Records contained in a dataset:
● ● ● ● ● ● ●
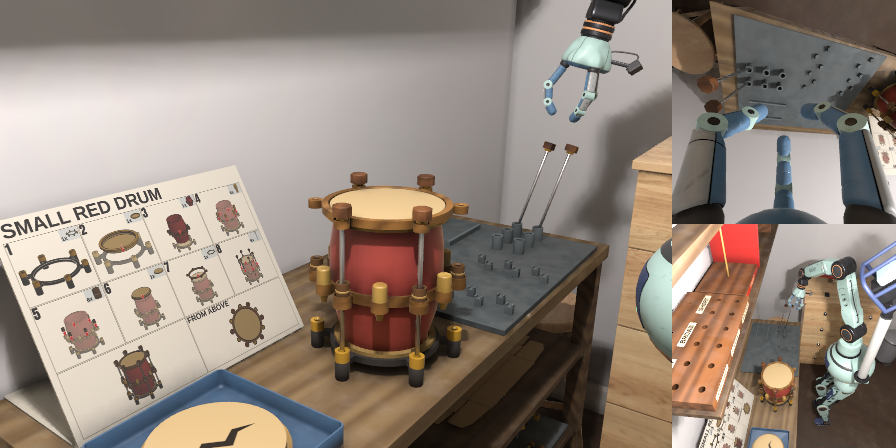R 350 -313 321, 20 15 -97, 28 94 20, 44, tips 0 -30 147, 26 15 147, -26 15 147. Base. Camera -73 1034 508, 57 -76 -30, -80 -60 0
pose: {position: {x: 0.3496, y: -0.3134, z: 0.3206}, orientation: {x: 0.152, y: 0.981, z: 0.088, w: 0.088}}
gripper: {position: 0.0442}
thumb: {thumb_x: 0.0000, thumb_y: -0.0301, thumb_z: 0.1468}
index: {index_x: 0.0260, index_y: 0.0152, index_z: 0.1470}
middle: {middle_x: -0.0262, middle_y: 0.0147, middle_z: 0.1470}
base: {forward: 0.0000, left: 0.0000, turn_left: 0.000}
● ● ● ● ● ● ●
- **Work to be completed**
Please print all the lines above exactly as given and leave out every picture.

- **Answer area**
R 350 -313 321, 20 15 -97, 28 94 20, 44, tips 0 -30 147, 26 15 147, -26 15 147. Base. Camera -73 1034 508, 57 -76 -30, -80 -60 0
pose: {position: {x: 0.3496, y: -0.3134, z: 0.3206}, orientation: {x: 0.152, y: 0.981, z: 0.088, w: 0.088}}
gripper: {position: 0.0442}
thumb: {thumb_x: 0.0000, thumb_y: -0.0301, thumb_z: 0.1468}
index: {index_x: 0.0260, index_y: 0.0152, index_z: 0.1470}
middle: {middle_x: -0.0262, middle_y: 0.0147, middle_z: 0.1470}
base: {forward: 0.0000, left: 0.0000, turn_left: 0.000}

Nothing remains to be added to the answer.